Ricardo Gallego (moderator)
Ricardo Gallego is a prevention case manager at the San Diego LGBT Community Center. The Center’s mission is to enhance and sustain the health and well-being of the lesbian, gay, bisexual, transgender and HIV communities by providing activities, programs and services that create community; empower community members; provide essential resources; advocate for civil and human rights; and embrace, promote and support our cultural diversity. Gallego’s work involves supporting Latin American / Latin@ LGBT migrants, particularly those who cross the border for a range of motives relating to their sexual identities.
This session, traditionally reserved for the close of each colloquium, ties together (enlazar) themes, disputes, and other points discussed or omitted. This year’s weaver of our enlaces was the first in the Latin@ / Catholic theological community to present the question of sexuality as a critical terra incognita — an undiscovered country — in our reflections and proceedings.
James B. Nickoloff (Barry University): ‘Redressing the “Queer Omission”: Liberating Latino/a Reflections on Sexuality’

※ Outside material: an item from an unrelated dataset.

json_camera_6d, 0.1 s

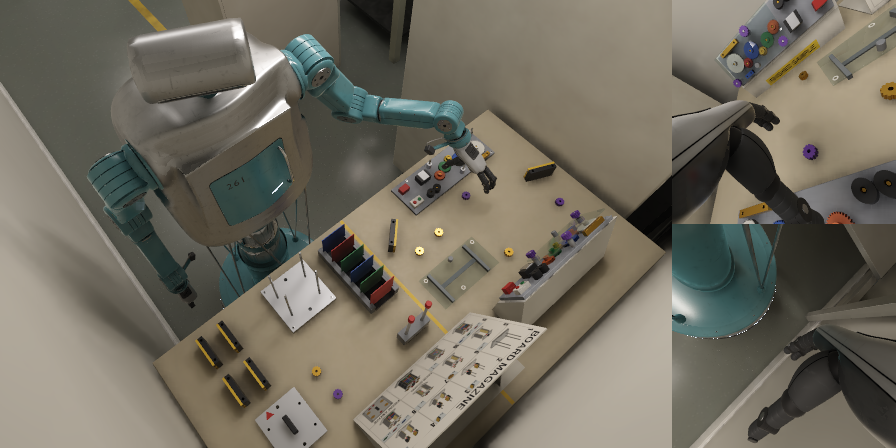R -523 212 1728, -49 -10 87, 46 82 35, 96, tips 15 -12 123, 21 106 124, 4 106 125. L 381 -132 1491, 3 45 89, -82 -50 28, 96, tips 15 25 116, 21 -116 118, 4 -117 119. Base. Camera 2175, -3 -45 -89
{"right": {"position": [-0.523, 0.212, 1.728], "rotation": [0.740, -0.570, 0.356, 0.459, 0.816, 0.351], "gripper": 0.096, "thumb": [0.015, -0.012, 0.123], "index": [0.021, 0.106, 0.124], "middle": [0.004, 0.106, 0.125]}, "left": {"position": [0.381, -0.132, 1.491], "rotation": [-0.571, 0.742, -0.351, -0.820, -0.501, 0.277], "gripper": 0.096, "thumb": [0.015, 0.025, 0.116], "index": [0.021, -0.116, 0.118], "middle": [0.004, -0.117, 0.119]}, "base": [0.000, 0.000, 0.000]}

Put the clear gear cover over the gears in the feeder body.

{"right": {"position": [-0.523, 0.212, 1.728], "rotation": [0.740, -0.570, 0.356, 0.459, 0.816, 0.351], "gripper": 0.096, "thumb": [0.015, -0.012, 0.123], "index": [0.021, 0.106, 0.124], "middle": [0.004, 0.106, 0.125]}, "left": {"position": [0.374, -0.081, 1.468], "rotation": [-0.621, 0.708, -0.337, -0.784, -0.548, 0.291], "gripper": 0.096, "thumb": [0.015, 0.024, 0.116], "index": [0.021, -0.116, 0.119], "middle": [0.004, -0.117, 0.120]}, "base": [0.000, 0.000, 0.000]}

James B. Nickoloff is Associate Professor Emeritus of Religious Studies at the College of the Holy Cross in Worcester, Massachusetts, where he taught Catholic systematic theology from 1989 to 2009. He is currently Adjunct Professor of Theology at Barry University and at the University of Miami in Miami, Florida. He has lived and worked for extended periods outside the United States, including three years in Andong, Korea, as a Peace Corps Volunteer; two years in Kingston, Jamaica as a Jesuit; and two years in Lima, Peru, where he wrote his doctoral dissertation. In recent years he has taught at Boston College, Weston Jesuit School of Theology, Santa Clara University, and the Jesuit Theological College in Melbourne, Australia. He is the editor of Gustavo Gutiérrez: Essential Writings (1996), the editor of In, Out, and About on the Hill: Lesbian and Gay Alums Reflect on Life at Holy Cross (2010), and the co-editor with Orlando Espín of An Introductory Dictionary of Theology and Religious Studies (2007). He has also published analytical essays on ecclesiology, the theological vision of Gutiérrez, and the various theologies of liberation.